Returning to earlier distinction between "don't agree with/like" and "bad," I think I have to say that while nobody ever wants to be bad or do a poor job, sometimes they do *anyway* and that's just how being human works, just like how truly good and considerate people can inadvertently (or advertently) be utter assholes. However, accidents and unintentional crappyness still have consequences, and I think its disingenuous to exonerate people based on their good intentions. Manslaughter can't be overlooked because you really didn't mean to (which would, by definition make it manslaughter rather than outright murder), and if you accidentally rear-end another car, you're still bound to be liable for paying damages, etc. That's just how it is. So if you get on the stage and people are charged money on your behalf and you end up sucking, whether you mean to or not, I dunno. Does it make me seem like a hardass to say that while I appreciate everyone's efforts, sometimes, someone's best just isn't good enough? It's just lamentable that the only effective way to express dis-satisfaction at something like a performance is something as jarring as booing (cf. previous letter writing analysis).

To wit, I haven't booed (and probably won't either because I can't bring myself to or because I attend all of these things with a student mentality) but I also can't really justify (to myself) an abstract objection to it.

Anonymous said...

Do you perform, Alex?

alex said...


Anonymous said...

OK, Alex...well I see your point of view and I wouldn't argue your right to express yourself that way if you chose. I just come at it from the perspective of one who has seen these people obsess with the booing for years to come and really, REALLY suffer over it. Writing letters and musical critiques are a different matter in that they don't include the instant humiliation of the performer and the result that the audience sees that humiliation. Your intellectual analysis aside, written criticism has a longevity and permanence that make it a perfectly valid expression of dissatisfaction, if that is truly one's goal. Too often, however, the actual goal is to show off one's musical perception to the surrounding audience members. In this most recent case, PD is rehearsing extremely long days trying to prepare the First Emperor and this kind of thing just makes that all the more difficult for him, as it would for anyone...

Primarily, I was reacting to the statement that fame and money make one immune to booing as if the rich and famous are not human............
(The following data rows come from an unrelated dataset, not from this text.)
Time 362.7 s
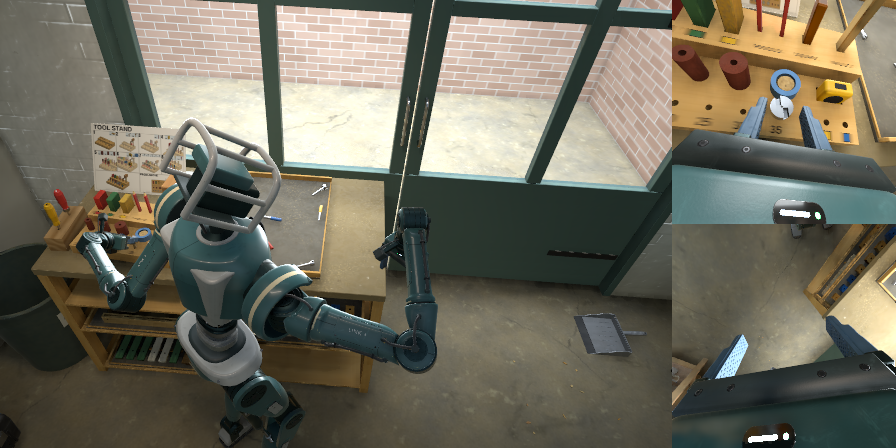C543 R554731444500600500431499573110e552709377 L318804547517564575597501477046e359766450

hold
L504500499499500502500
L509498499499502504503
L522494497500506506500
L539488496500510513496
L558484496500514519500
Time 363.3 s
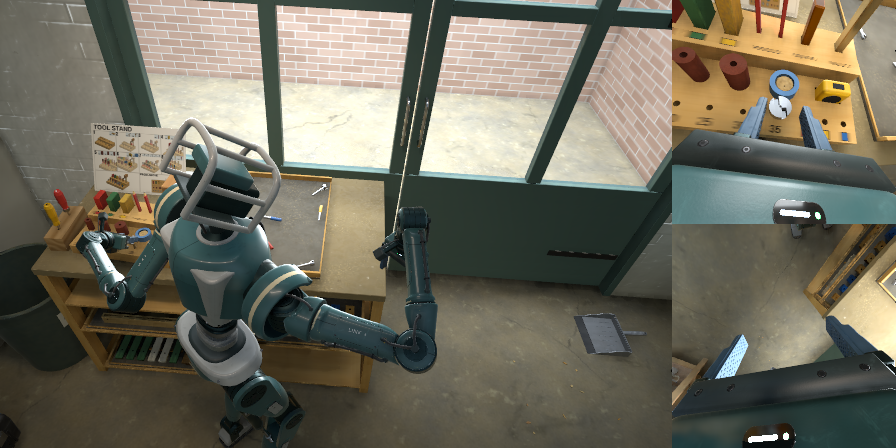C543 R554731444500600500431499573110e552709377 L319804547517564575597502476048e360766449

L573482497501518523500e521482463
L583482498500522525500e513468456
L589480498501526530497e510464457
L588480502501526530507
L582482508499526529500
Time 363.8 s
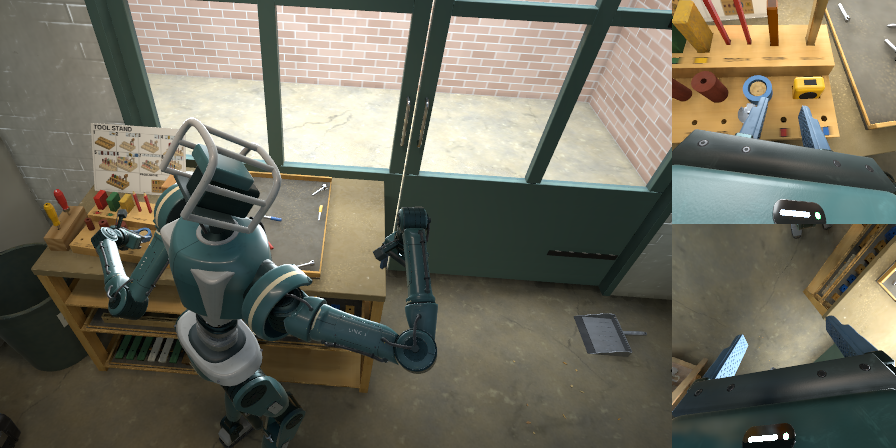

best wishes, Alex, and thanks for your thoughts

alex said...

Thanks for your well wishes, could always use more!

It sounds like we approach or reach the same conclusion but word it differently. All of your reasons why not to boo are completely valid, and as someone who performs, I certainly understand (on some tiny, microscopic level) and sympathize with the pressures of putting oneself before a public. However, I still believe that none of these reasons point to the indefensibility of booing, a priori, regardless of whether or not *all* cases of booing are appropriate, in good taste, good ideas, etc.

I am reminded of a conversation that one of my friends had with her bible study group, who were shocked to learn that she was pro-choice. She said that everyone had a right to choose and that her own personal choice would be for life. I guess I feel similarly about booing. I would object to people who boo to "show off one's musical perception" at the expense of the performers, but I'm not philosophically opposed to booing itself.

Thanks for sharing your thoughts, too, anon.

Maury D'annato said...

Anon: fair enough about the famous being human, too. And, as I said, I can't bring myself to boo despite this perhaps erroneous conclusion I drew, that it wouldn't matter to someone like Domingo. I do, though, think there's something unpleasantly grandiose about Domingo's need to conduct. Nobody will stop him from conducting, despite the fact that a lot of people think he's terrible at it, including people who think he's a great singer...and I think very objectively someone who wasn't Placido Domingo that had his talent in conducting would not be conducting at a major house, much less the Met. So that's why I couldn't bring myself to very loudly deplore the booing, even if I wasn't entirely in favor of it and never would have joined in.